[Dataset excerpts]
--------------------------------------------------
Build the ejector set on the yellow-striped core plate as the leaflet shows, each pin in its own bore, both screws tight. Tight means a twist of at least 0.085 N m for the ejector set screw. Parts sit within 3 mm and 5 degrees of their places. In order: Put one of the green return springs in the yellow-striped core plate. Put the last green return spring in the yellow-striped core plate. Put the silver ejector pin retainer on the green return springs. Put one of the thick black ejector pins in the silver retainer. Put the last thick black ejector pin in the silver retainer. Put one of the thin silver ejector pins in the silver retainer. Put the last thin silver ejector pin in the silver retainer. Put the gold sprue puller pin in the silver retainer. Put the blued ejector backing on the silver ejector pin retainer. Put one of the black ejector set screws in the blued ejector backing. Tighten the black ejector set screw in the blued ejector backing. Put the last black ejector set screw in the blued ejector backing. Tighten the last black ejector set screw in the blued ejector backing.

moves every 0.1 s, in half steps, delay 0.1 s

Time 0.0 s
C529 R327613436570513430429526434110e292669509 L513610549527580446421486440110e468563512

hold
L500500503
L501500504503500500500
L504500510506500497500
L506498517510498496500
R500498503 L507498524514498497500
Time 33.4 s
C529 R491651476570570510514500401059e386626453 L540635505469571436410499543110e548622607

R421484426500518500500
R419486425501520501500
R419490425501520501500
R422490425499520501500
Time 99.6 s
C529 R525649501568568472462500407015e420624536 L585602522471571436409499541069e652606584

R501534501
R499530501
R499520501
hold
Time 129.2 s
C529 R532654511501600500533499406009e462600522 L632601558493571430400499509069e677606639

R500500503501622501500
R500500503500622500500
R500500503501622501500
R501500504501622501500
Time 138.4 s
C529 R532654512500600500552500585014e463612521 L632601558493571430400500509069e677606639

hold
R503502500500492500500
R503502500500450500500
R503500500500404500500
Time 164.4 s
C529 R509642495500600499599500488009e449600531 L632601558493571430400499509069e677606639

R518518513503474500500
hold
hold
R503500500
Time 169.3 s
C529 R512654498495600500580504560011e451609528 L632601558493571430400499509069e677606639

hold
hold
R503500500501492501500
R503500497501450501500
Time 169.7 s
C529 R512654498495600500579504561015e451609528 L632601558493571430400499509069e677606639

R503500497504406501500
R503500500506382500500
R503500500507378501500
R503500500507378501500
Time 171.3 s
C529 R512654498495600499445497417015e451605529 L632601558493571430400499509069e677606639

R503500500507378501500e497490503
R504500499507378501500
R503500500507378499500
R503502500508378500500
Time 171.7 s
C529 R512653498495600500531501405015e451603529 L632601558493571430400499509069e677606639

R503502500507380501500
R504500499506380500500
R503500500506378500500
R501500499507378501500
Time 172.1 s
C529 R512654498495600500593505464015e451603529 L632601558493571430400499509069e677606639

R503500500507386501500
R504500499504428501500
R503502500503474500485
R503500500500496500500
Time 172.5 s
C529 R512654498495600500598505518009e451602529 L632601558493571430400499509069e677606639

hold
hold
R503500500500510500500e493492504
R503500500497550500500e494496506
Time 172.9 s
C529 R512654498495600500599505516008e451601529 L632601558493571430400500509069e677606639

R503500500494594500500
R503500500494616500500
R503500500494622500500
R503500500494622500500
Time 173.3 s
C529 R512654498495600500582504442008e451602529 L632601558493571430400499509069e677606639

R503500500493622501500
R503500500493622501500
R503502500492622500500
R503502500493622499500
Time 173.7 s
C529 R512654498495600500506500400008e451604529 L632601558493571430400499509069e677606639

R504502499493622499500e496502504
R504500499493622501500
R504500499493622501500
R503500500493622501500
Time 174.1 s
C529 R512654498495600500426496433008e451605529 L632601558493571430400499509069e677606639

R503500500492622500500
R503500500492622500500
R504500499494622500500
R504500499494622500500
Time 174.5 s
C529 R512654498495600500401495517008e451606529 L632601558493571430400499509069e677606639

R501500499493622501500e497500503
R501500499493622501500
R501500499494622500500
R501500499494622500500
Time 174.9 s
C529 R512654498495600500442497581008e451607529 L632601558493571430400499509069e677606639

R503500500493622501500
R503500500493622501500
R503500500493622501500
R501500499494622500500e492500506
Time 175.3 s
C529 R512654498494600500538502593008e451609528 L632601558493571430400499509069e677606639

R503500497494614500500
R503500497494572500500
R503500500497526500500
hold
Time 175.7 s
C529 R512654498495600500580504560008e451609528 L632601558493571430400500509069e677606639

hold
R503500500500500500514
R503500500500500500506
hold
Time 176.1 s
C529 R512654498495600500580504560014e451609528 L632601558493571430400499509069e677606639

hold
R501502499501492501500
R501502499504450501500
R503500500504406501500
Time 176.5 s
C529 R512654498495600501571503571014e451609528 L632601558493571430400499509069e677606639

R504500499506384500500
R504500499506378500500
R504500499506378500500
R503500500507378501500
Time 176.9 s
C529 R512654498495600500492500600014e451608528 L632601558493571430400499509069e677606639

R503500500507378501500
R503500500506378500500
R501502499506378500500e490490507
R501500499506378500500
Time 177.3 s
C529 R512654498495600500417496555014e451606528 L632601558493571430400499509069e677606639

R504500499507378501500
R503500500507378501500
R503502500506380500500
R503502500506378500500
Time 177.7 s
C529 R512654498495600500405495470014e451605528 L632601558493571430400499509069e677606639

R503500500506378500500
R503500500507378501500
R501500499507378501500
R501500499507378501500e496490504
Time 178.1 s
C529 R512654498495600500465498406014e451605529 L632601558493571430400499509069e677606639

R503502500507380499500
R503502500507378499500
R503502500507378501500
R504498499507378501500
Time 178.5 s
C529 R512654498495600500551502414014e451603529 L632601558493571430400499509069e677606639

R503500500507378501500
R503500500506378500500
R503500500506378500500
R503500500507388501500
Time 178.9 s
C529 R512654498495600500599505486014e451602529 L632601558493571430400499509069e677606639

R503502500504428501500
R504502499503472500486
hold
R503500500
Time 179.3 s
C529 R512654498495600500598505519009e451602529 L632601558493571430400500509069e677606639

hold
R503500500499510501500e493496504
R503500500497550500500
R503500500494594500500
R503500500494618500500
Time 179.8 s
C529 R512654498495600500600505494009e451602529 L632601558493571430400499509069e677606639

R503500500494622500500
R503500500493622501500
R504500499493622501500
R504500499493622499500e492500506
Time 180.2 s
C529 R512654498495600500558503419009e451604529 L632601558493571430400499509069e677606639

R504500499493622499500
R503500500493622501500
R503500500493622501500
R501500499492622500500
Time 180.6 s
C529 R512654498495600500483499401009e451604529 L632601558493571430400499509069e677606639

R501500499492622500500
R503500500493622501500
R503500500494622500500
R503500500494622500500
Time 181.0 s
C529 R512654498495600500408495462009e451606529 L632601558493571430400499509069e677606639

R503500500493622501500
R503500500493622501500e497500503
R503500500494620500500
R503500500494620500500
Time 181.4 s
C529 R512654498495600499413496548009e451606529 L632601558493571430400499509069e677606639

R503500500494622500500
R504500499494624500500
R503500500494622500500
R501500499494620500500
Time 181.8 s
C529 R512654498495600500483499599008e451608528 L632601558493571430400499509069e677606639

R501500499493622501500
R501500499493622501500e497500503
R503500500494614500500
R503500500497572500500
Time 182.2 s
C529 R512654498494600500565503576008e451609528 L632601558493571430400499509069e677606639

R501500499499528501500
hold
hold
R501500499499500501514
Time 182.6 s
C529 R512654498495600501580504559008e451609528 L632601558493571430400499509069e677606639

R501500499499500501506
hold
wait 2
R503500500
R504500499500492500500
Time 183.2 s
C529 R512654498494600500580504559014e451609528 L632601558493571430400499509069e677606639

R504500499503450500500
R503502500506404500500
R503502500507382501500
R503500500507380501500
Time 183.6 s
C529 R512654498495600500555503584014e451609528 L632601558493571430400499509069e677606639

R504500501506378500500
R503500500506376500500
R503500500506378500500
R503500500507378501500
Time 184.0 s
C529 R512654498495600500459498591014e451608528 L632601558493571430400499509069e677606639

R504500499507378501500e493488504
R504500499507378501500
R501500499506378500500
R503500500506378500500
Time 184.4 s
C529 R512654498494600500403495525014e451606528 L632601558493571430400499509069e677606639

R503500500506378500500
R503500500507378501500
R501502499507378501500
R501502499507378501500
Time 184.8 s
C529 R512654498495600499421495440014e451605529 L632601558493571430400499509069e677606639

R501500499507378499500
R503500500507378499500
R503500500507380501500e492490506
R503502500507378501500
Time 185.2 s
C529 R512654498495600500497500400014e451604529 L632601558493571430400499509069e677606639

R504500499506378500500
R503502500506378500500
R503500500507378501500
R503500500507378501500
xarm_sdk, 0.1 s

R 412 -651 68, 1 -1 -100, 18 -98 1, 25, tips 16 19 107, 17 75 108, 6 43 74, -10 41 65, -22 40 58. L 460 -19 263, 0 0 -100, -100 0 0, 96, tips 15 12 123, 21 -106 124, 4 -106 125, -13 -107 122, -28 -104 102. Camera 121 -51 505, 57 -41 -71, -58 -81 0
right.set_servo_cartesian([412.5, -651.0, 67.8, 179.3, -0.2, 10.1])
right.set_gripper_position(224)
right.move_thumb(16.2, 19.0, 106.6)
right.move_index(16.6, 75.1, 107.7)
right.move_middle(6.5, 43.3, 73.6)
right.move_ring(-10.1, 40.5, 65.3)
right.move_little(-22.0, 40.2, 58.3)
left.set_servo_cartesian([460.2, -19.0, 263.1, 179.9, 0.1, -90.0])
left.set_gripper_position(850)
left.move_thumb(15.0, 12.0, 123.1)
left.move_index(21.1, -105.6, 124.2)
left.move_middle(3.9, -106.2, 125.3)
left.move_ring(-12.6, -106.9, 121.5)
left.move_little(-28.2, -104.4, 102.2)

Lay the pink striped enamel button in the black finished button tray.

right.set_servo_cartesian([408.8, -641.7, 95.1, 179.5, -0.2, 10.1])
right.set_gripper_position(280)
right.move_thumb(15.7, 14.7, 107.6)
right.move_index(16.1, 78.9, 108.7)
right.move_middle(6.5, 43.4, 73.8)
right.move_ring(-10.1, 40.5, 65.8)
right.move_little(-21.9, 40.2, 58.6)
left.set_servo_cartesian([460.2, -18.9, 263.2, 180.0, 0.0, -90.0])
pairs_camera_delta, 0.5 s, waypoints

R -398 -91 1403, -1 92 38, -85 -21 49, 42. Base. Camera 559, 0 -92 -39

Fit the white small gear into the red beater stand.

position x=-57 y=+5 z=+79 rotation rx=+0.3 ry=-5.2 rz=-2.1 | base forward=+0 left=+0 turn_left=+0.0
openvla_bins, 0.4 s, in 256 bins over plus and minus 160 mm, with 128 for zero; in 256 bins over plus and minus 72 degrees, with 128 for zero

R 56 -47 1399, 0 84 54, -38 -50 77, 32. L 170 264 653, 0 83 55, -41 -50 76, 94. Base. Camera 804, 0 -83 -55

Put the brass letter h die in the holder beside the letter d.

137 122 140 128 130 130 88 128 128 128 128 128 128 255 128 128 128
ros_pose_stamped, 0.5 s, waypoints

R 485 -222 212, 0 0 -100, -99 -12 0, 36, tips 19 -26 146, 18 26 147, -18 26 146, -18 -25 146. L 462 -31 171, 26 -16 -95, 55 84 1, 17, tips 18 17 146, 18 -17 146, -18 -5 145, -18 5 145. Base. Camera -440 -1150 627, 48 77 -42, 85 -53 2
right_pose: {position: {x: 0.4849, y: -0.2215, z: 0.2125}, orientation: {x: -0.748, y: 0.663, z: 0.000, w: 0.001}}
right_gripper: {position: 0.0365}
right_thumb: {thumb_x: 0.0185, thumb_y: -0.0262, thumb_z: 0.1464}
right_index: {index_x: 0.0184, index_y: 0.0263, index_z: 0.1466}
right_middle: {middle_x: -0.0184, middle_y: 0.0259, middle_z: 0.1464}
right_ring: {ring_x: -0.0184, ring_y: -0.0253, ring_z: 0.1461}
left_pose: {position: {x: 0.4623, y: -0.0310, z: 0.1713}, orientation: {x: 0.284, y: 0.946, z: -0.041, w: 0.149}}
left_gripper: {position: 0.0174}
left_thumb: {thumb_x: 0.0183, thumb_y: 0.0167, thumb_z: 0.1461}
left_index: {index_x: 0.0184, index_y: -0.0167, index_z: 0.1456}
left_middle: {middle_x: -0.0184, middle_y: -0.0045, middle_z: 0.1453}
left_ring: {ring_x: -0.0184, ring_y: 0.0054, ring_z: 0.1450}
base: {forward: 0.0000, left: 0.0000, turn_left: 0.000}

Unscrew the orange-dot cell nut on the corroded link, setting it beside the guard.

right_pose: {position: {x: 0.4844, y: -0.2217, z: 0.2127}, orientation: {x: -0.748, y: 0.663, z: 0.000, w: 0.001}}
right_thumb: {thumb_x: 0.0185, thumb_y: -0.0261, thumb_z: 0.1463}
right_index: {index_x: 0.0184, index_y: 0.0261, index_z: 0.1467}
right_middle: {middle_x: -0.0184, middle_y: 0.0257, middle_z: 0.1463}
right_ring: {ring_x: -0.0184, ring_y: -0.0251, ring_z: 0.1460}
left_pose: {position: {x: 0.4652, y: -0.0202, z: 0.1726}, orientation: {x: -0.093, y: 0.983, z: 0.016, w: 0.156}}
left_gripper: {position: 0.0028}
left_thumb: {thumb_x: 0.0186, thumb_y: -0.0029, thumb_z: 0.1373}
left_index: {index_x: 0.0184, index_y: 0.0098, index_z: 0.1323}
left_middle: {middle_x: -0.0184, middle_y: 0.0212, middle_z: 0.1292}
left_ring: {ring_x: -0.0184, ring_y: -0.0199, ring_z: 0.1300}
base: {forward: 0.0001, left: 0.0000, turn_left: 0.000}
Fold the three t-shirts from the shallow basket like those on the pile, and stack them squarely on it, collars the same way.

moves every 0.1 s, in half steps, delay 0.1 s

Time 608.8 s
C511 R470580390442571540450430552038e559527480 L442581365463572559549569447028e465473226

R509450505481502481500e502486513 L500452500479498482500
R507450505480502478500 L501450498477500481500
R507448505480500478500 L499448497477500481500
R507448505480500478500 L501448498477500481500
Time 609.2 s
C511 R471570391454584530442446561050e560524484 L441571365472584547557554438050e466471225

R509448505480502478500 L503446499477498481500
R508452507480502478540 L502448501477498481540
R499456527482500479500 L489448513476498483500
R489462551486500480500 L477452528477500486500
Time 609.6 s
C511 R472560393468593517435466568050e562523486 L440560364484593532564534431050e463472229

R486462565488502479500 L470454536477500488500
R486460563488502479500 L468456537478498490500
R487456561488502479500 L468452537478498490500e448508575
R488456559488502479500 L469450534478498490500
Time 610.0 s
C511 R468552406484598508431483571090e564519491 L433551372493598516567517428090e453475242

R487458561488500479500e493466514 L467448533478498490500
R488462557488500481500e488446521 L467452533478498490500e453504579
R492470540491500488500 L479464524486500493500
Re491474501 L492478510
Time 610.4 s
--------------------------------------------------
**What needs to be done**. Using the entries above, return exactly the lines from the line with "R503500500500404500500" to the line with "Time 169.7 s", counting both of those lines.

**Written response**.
R503500500500404500500
Time 164.4 s
C529 R509642495500600499599500488009e449600531 L632601558493571430400499509069e677606639

R518518513503474500500
hold
hold
R503500500
Time 169.3 s
C529 R512654498495600500580504560011e451609528 L632601558493571430400499509069e677606639

hold
hold
R503500500501492501500
R503500497501450501500
Time 169.7 s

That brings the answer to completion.